We will fit a quadratic on an isotropic total order basis in the design space.

```
d = 25
p_order = 2
myParameters = [Parameter(distribution='Uniform', lower=-1, upper=1., order=p_order) for _ in range(d)]
myBasis = Basis('total-order')
```

The number of basis terms here is 351, so again we have an underdetermined situation. Finally, we fit the coefficients using CS and RVM

```
t0 = time()
poly_rvm = Poly(myParameters, myBasis, method='relevance-vector-machine'
, sampling_args={'mesh':'user-defined', 'sample-points':X_train, 'sample-outputs': y_train})
poly_rvm.set_model()
print(time() - t0)
mean_pred = poly_rvm.get_polyfit(X_test).reshape(-1)
print(linregress(mean_pred, y_test)[2]**2)
plt.scatter(mean_pred, y_test)
plt.show()
```

```
t0 = time()
poly_cs = Poly(myParameters, myBasis, method='compressed-sensing', sampling_args={'mesh':'user-defined',
'sample-points': X_train,
'sample-outputs': y_train},
solver_args={'verbose': True})
poly_cs.set_model()
print(time() - t0)
cs_pred = poly_cs.get_polyfit(X_test).reshape(-1)
print(linregress(cs_pred, y_test)[2]**2)
plt.scatter(cs_pred, y_test)
plt.show()
```

We have the same observations as the first example; RVM achieves similar test accuracy as CS, but finishes much more quickly. Below the test results are summarised.

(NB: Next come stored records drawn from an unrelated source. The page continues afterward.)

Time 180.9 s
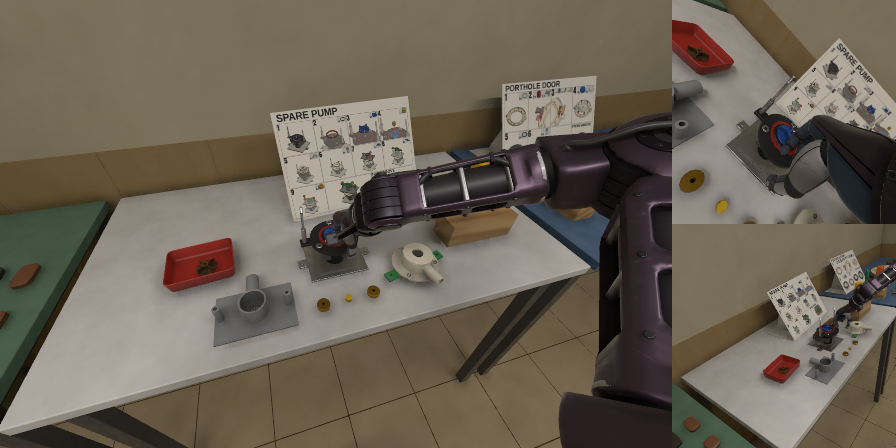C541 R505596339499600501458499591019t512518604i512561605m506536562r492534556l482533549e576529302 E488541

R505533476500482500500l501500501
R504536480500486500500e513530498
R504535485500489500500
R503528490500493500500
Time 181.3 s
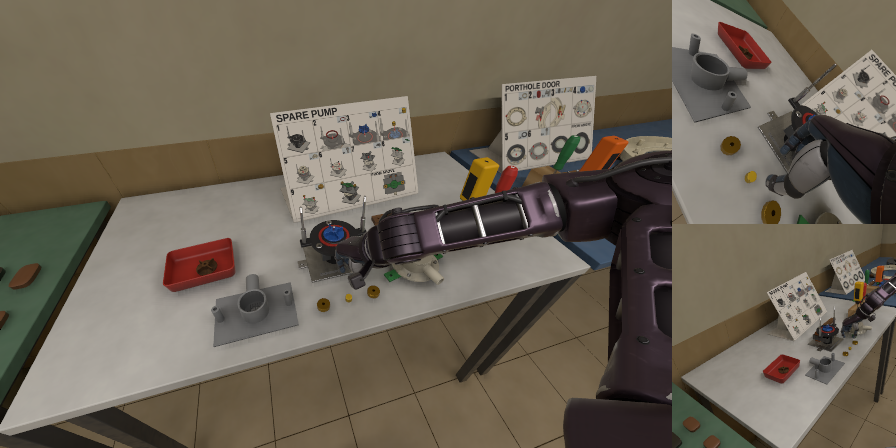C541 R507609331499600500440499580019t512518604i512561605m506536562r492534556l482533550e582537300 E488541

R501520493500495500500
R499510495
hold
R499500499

Goodness of fit | Run time (s) | |
---|---|---|

Styblinski-Tang CS | ~1 | 86.9 |

Styblinski-Tang RVM | ~1 | 2.99 |

Compressor blade CS | 0.97 | 4.92 |

Compressor blade RVM | 0.97 | 0.35 |

**Conclusions and future work**

In this post, we have explained and demonstrated the method of RVM in polynomial regression in the underdetermined case. At the current stage, only the mean prediction from RVM is used as an estimate of the coefficients. However, the posterior covariance is also valuable. It can be used to give a confidence interval for the coefficients, quantifying the uncertainty associated with the scarcity of data compared to the least squares situation. Moreover, it can be extended into a measure of pointwise predictive variance. In the future, the variance can be returned in a unifying framework, compatible with other Bayesian methods for regression.

[1]: M. E. Tipping, “Sparse Bayesian learning and the relevance vector machine”, *J. Mach. Learn. Res.* , vol. 1, pp. 211-244, 2001.

[2]: S. Ji, Y. Xue and L. Carin, “Bayesian Compressive Sensing,” in *IEEE Transactions on Signal Processing* , vol. 56, no. 6, pp. 2346-2356, June 2008.